Ok. Mais voici les twists intéressants de Robotrick !
1. Il y a un robot qui joue à chaque tour, en suivant des patterns indiqués par une grande carte de référence. Si le robot suit, il va jouer (par exemple) sa plus haute carte de la couleur demandée. Si il ne suit pas, il va jouer la plus petite carte de sa plus grande colonne. Si il lead, il va jouer la plus haute carte. Ce sont des exemples, et ces patterns changent à chaque manche (il y a 3 manches dans une partie). 3 circuits vous indiquent comment jouer le robot : primaire, secondaire et A,B,C,D si il y a encore des égalités.
2. Quand on gagne un pli, on gagne la carte que le robot a joué. Et ça c’est extraordinaire : il faut constamment estimer ce que les autres vont jouer, ce que le robot va jouer, et si on veut cette carte ou pas. Car les cartes ont une valeur en points : plus cette carte a une valeur haute, moins on a de chances de gagner le pli et donc plus elle rapporte de points. Mais il y a une exception, extraordinaire elle aussi : si c’est le robot qui gagne le pli, alors chaque joueur ramasse sa propre carte jouée dans ce pli. Et ça ça change tout !

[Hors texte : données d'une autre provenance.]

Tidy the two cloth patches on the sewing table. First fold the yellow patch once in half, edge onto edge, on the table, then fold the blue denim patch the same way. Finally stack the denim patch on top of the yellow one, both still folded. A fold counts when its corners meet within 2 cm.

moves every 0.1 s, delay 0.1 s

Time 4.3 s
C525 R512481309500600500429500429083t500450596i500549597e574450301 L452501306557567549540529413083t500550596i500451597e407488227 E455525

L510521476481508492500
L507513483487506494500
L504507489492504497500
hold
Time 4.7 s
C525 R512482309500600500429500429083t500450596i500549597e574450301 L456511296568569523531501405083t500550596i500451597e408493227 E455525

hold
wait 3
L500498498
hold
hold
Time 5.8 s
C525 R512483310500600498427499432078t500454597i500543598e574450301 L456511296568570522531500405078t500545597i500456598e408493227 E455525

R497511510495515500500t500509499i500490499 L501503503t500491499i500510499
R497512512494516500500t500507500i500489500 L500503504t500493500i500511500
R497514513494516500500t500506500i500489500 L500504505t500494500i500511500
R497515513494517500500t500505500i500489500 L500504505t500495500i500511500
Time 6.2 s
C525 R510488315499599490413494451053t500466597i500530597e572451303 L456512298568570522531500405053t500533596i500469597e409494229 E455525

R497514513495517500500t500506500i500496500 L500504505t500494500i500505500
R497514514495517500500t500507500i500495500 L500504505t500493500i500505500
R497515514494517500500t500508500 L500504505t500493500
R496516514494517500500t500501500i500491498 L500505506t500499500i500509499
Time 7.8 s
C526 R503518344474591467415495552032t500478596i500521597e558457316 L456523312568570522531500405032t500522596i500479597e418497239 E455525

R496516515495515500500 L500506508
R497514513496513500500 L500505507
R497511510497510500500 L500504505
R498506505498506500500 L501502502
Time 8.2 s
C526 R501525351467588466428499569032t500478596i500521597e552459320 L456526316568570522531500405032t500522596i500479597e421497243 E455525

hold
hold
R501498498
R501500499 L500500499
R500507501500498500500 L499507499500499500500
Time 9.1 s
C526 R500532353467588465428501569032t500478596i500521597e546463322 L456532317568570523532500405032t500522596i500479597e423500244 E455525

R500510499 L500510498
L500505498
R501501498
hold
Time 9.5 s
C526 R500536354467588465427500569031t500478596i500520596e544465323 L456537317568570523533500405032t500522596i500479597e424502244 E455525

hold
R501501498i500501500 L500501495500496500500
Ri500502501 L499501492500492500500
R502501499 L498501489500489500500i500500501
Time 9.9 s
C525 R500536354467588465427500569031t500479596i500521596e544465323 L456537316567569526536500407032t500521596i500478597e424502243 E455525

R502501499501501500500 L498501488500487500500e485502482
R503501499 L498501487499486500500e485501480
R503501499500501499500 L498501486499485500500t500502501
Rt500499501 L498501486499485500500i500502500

3. Ca change tout car dans Robotrick vous allez scorer les trois premières cartes remportées. Toutes les autres seront des points négatifs. Et ça fait mal ! Vous allez passer la quasi-totalité du jeu à ne pas vouloir gagner de plis, à vous créer des coupes non pas pour poser des atouts, mais pour défausser vos cartes.
La carte de patterns du robot
Un bon petit jeu de plis
Explor8 montre qu’ils ont du nez en ce moment, avec Federation, Robotrick et leur futur jeu AI 100% Human. Je trouve leur line-up super solide. Avec son gameplay très tricky et sa tronche sympathique, Robotrick est un vrai bon petit jeu. J’éprouve limite de la tendresse quand je vois ces typos, ces robots et cette iconographie. En quelques cartes le jeu est limite dépaysant tellement il incarne une autre façon de concevoir un jeu. Pour peu que vous soyiez sensibles à ça.
Robotrick ne vous emmènera pas vers des sommets ludiques, mais il a ses doses de fun et de réflexion garantis. Un peu comme un film de genre face à un blockbuster, comme un jeu vidéo indé face à un triple A, il vous montrera ses qualités sans trop en faire. Plutôt très rejouable avec le set-up de départ aléatoire et les cartes de pattern. Il se joue en 25 minutes environ, et uniquement à trois. Pas de concession sur un mode 2 à 4 joueurs. Ca ne fonctionne pas. Un jeu de plis pour trois joueurs, à prendre ou à laisser. Prenez-le.